Good to Great, by Jim Collins

Book recommended at the NZPF Conference in 2015, by Michael Fullan.

Not written from an educational leadership perspective, but from a business leadership perspective.

Scientific analysis of companies who, at some point in their history, made sudden and continued gains in income - with similar companies who did not grow, but carried on as is, or died. What did the successful companies do that made the difference?

What can cross over to Educational Leadership?
  • Level 5 leaders - Not out for personal gain, but what is best for the company. Fanatically driven, with an incurable desire for results. More plow-horse than show pony. Humility + will = Level 5. More often found within the company, than brought in from outside. In education, leaders who are fanatically driven to focus on what is best for the children. Passionate about education, but disinterested in personal gain. or kudos. 

  • First Who, then what - The importance of finding the right people, who are passionate about what they do - and giving them the mandate to lead and grow the vision. As opposed to building the vision, then making people fit. When in doubt, don't hire - keep looking. When you know you need to make a people-change, then act. Put your best people on your biggest opportunities.  In education, recruit great teachers / support staff. How can great people be given key roles? How can they be given big opportunities? Good to great management teams consist of people who debate vigorously.

  • Confront the brutal facts - what isn't working? how do we know? what can we do? Honest, diligent effort to uncover the truth.

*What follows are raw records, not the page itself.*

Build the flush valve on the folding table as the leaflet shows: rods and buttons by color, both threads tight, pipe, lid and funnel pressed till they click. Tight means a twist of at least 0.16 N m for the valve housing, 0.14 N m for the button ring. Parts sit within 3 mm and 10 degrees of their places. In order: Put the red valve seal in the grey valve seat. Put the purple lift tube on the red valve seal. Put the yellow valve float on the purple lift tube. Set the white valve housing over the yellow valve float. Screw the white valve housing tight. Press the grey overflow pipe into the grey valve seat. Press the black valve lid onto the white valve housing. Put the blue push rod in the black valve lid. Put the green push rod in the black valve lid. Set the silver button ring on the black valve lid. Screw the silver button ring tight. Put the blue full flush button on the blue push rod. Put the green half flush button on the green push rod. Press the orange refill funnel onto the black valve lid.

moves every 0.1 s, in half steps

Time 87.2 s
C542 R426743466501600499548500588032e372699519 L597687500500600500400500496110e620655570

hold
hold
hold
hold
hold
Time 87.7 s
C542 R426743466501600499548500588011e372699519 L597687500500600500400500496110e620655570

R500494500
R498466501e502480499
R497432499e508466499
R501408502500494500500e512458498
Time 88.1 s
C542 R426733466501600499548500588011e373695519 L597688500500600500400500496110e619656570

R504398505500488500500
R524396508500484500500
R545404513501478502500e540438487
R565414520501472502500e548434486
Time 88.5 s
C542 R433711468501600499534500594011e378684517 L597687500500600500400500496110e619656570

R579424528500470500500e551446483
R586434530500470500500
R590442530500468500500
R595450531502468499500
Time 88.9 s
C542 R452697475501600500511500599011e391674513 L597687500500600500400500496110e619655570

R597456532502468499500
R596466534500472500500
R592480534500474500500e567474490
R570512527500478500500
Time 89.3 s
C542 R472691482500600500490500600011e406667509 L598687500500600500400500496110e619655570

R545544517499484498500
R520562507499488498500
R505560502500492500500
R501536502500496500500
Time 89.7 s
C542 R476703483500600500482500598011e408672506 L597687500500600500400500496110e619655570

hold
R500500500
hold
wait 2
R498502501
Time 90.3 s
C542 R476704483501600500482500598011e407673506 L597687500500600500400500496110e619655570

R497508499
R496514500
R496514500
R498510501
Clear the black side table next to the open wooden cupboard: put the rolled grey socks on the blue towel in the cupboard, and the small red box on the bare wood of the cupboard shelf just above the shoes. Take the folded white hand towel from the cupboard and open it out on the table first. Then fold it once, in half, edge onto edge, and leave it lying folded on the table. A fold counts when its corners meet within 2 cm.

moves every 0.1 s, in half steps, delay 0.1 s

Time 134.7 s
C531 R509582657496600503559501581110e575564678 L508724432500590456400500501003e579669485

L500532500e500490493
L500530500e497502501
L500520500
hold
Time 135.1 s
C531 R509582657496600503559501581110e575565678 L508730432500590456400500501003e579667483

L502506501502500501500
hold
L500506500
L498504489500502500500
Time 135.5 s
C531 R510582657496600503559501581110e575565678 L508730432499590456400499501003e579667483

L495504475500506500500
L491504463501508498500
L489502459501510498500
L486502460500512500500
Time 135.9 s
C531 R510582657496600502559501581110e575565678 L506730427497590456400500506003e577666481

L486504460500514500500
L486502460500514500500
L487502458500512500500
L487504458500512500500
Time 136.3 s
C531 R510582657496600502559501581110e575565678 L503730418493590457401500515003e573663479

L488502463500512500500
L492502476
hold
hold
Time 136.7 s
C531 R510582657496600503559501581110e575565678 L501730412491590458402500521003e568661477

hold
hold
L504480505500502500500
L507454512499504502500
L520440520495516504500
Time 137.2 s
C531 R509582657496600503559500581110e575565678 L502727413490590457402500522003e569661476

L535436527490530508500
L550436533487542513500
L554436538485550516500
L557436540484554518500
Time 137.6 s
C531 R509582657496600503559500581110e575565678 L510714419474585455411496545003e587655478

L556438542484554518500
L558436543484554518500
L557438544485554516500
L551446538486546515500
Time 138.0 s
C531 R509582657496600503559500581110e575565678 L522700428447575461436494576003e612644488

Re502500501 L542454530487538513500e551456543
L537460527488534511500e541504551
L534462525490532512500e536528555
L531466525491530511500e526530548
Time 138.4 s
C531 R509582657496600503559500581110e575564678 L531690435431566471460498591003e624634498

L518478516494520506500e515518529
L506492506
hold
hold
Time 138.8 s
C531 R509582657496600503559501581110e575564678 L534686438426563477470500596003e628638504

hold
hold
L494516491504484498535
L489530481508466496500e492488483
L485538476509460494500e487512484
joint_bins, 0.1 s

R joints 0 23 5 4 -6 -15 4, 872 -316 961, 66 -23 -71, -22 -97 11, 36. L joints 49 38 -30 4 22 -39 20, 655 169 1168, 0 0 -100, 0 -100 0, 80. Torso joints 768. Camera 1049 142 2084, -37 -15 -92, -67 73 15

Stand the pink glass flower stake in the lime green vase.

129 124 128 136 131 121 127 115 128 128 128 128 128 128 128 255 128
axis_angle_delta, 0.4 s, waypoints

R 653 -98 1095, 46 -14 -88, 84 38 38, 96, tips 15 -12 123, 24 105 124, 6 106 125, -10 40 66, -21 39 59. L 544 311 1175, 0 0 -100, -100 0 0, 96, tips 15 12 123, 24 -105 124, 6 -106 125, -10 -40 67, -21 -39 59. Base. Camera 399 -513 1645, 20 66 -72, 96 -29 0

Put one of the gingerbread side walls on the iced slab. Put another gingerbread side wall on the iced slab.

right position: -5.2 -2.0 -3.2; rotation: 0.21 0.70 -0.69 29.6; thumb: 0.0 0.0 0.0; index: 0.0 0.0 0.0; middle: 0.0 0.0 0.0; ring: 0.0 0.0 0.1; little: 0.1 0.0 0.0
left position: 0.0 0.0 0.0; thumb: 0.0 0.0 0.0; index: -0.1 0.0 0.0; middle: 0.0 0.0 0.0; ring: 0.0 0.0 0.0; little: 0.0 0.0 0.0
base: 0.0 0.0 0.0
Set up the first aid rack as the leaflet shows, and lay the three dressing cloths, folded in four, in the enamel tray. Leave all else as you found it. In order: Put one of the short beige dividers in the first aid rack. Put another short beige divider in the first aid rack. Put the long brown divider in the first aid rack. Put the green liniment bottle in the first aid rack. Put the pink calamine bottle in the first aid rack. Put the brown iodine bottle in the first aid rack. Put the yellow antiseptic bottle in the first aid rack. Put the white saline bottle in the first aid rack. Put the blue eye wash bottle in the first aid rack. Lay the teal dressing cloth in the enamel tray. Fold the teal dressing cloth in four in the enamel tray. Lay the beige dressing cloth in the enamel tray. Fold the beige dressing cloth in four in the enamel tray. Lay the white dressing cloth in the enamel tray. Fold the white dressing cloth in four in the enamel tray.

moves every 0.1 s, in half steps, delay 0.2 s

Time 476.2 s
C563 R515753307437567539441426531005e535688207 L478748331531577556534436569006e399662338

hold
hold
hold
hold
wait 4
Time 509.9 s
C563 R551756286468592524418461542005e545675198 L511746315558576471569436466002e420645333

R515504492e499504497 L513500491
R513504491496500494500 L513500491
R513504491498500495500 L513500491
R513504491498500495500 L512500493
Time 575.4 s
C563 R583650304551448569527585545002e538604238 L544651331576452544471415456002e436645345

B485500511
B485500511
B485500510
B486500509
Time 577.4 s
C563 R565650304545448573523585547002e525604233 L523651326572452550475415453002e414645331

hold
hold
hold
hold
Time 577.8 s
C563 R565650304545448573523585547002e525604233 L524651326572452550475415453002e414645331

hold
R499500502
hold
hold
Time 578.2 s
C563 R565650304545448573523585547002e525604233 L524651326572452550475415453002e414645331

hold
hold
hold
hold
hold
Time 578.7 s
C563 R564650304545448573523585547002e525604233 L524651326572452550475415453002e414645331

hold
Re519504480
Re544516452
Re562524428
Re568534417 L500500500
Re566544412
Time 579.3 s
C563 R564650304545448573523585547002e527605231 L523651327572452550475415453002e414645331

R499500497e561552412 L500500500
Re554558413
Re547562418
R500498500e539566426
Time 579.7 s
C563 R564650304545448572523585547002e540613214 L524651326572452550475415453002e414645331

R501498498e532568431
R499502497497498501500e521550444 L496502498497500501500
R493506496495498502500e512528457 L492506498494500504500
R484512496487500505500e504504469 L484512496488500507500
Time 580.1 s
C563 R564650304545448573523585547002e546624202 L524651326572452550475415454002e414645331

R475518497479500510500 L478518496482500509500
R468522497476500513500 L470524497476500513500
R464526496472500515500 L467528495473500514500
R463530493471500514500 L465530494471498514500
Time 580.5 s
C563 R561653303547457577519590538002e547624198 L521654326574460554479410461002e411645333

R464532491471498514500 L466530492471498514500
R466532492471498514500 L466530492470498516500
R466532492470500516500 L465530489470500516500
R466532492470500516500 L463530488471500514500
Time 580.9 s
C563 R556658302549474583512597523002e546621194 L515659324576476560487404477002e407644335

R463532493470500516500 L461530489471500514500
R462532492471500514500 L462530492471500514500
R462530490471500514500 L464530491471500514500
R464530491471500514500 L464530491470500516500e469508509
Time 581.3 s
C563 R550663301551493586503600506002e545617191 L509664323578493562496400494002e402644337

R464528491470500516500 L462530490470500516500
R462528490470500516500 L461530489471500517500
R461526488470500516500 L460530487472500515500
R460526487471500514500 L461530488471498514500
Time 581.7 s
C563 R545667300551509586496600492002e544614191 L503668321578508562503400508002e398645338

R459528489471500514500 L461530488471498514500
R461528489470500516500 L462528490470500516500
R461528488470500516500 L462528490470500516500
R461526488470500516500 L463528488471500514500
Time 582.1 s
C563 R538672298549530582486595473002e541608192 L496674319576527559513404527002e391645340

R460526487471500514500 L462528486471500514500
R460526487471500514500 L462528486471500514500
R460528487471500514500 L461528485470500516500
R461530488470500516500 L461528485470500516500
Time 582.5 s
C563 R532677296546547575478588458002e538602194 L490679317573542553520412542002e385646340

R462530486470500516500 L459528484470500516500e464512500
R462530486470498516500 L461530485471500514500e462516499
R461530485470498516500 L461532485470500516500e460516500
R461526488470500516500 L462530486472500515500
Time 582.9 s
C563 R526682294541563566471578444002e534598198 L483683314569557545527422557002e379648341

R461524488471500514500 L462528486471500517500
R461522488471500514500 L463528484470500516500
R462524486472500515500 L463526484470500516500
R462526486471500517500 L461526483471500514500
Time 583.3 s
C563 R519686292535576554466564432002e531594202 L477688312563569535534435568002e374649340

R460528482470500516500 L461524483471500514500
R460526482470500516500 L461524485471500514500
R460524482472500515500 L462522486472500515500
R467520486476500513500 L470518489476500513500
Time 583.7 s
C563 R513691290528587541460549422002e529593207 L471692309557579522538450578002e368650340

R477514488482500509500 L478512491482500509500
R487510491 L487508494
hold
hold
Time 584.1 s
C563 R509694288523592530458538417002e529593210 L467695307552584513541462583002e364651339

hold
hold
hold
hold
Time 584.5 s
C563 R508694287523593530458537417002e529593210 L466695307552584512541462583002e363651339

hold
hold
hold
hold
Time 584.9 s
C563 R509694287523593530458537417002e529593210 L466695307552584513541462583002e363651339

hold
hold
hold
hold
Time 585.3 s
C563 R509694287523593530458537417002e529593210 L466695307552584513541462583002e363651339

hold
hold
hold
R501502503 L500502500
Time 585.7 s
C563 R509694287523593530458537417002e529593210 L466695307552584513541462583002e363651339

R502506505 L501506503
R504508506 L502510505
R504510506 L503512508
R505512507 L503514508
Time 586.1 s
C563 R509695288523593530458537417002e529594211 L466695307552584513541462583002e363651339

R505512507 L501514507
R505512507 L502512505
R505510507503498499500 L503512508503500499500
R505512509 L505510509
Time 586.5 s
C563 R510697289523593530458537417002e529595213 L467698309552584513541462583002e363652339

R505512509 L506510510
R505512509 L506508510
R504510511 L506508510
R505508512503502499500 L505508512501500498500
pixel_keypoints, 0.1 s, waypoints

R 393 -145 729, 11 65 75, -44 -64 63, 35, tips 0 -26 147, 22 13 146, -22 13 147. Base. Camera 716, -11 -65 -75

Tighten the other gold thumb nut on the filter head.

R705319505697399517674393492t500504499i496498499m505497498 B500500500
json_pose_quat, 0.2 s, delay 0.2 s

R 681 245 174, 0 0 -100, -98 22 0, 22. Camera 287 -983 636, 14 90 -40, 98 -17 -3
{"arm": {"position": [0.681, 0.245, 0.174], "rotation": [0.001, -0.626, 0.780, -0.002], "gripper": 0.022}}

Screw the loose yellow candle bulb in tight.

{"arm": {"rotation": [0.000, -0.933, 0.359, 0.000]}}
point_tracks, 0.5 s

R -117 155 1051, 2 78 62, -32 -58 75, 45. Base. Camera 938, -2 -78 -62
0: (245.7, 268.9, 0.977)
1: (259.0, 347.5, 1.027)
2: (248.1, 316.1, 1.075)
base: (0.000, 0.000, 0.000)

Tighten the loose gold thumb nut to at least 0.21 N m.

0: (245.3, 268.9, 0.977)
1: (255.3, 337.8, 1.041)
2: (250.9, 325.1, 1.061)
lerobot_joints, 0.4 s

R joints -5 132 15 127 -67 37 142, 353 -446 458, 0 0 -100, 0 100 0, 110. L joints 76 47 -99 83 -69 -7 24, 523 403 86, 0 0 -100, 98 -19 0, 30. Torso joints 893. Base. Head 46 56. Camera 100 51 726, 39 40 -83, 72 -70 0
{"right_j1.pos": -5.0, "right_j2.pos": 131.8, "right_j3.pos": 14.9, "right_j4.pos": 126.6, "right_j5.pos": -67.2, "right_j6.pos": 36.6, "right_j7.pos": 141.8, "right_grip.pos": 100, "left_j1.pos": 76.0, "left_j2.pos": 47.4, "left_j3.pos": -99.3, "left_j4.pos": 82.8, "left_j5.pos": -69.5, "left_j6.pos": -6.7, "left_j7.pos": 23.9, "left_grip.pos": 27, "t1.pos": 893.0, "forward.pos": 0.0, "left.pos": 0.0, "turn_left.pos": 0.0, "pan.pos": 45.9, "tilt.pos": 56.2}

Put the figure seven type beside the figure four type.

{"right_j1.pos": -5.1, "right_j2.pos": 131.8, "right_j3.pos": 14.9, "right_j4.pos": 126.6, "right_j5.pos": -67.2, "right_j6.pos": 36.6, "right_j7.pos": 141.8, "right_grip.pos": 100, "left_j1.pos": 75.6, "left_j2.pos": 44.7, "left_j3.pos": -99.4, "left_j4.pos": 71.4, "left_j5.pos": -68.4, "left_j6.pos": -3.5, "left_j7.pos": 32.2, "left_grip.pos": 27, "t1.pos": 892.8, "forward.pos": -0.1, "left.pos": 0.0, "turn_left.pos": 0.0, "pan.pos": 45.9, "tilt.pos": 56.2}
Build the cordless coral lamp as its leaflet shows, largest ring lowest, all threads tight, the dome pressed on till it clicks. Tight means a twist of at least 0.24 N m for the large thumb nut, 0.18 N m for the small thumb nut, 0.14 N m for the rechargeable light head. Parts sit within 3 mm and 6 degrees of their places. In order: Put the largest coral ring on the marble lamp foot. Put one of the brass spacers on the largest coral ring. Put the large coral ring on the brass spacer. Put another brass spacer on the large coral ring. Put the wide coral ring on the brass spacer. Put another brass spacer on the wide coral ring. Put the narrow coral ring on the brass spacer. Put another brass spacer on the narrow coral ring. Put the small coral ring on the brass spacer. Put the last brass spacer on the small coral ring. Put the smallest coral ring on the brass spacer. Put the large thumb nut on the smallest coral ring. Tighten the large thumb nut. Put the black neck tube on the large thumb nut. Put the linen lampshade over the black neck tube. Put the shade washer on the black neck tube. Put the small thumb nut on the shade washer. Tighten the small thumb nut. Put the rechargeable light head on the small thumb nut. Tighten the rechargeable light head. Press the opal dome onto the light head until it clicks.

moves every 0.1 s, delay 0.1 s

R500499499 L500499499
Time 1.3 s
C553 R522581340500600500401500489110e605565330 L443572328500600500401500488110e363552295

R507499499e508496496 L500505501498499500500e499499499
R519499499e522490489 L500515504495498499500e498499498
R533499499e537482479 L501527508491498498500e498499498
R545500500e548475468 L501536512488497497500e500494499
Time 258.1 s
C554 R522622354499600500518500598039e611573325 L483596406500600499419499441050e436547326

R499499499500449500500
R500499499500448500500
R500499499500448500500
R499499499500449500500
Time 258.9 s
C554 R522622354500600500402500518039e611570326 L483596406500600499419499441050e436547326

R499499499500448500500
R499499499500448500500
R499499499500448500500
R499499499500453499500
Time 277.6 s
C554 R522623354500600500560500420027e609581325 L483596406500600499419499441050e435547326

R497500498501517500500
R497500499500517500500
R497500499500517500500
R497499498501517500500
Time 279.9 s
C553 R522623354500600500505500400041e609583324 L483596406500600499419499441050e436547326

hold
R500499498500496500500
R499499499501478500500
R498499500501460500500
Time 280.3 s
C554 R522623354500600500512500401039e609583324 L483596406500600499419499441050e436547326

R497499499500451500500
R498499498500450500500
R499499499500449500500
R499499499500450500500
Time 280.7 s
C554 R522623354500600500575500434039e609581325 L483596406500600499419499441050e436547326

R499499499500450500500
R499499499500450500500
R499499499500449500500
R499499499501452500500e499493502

Lead with questions, not answers. Conduct autopsies without blame. Build red flag mechanisms that turn information into information that cannot be ignored. In education - reviewing practice, based on evidence. What constitutes evidence? what do we see as success for children? what are we not doing well? Who is falling behind? How can we track effectively so that we know if what we are doing is working for children?

  • Hedgehog Concept - what are you deeply passionate about? what drives your economic engine? What can you be the best in the world at, and what can't you be the best at - concentrate on the former, rather than what you want to be good at. Set goals and strategies based on understanding - rather than based on bravado. Simplicity - hedgehogs are really good at one thing and stick to it - rather than being like foxes, sly and trying to be good at lots of things - but lacking consistency. It took good to great companies about four years to get a hedgehog concept to concentrate on. In education - what do we know is working for our children? what strategies are making a difference? Rather than competing with the school down the road - identify point of difference and become really good at it.

  • A Culture of Discipline - allowing for freedom and responsibility within a framework. Hire self-disciplined people who don't need to be managed, then manage the system rather than the people. Rinsing the cottage cheese - getting rid of what isn't needed, in the way of perks and privileges for executives. working under the same conditions as others within the company. Building a culture of discipline that will endure beyond the leader - if the leader left, discipline would continue.  In education - allow for creativity and choice within the constraint of what is effective practice / the vision of the school. Teaching as inquiry - challenges teachers to innovate, based on experience, research, results. Leaders taking a share of the load - getting involved.